The project now supports explicit range bounds (min_note / max_note) and defaults to a practical span (C4..D7).
Why this mattered:
- fewer assets to carry and inspect
- less ambiguity in out-of-range behavior
- tighter alignment with recorder/ocarina training use-cases
A related cleanup step pruned stale generated files not in manifest to avoid accidental drift between disk contents and runtime behavior.

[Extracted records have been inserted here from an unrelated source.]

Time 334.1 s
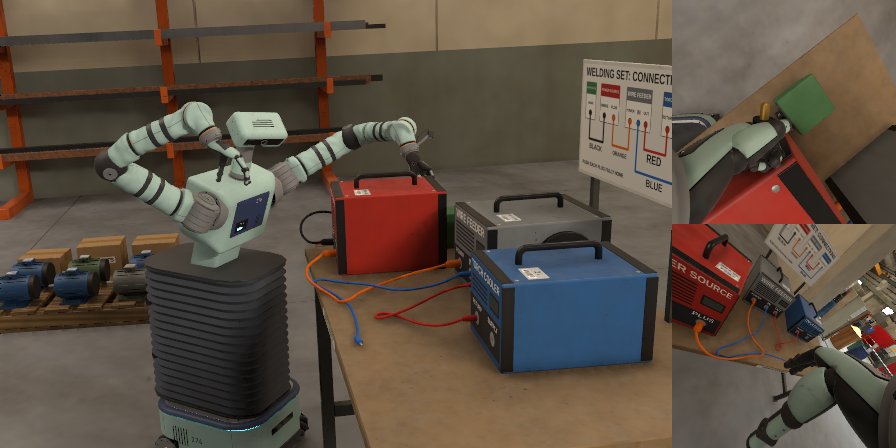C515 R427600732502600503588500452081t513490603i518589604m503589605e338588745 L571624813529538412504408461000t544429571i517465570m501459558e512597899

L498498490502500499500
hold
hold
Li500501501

Testing moved through four maturity levels:
Level 1: Manual ad hoc playback
- quick checks, low confidence, hard to compare runs
Level 2: Logged interactive sessions
- timestamps + emitted states
- better for diagnosing jitter and thresholds
Level 3: Controlled audio diagnostics
- loopback-style scripts (
looptest.py,zelda_tuning.py) - repeatable pitch validation against known sequences
Level 4: Mapping simulation harness
- synthetic melody/range sequences to validate staff mapping decisions without audio hardware noise
The key insight: hardware testing and logic simulation complement each other. One catches electrical/acoustic realities; the other catches algorithmic edge cases quickly.
The cleanup pass focused on three principles:
- remove obvious trash and stale artifacts
- keep diagnostics that materially help hardware debugging
- tighten docs so the next person can run and reason without archaeology
Actions included:
- removing throwaway logs and smoke-test leftovers
- removing an unused import and stale cache artifacts
- tightening README and config docs
- preserving practical scripts for audio and runtime verification
This codebase is optimized for:
- local Pi development
- repeatable setup scripts
- single-note instrument practice
- readable staff mapping with optional strict absolute mode
- clear regeneration path for visual assets
It is not optimized for:
- polyphonic detection
- generalized DAW-grade pitch tracking
- multi-instrument notation systems with key-signature-aware enharmonic policy
Those can be layered later without rewriting the current core if the current boundaries stay explicit.
Likely next phase (already discussed in direction):
- game-oriented layer on top of stable note/card pipeline
- timing scoring and intonation scoring
- optional instrument presets for Seton2 generation ranges
Because detection, mapping, and rendering are now separated, these can be added with minimal churn.
The biggest success was reducing ambiguity: ambiguous environments, ambiguous calibration behavior, ambiguous mapping rules, and ambiguous assets all create instability.
Once each of those became explicit (scripts, countdowns, manifests, range bounds, dedicated diagnostics), quality stopped depending on luck and started depending on reproducible process.
That is the real milestone of this build.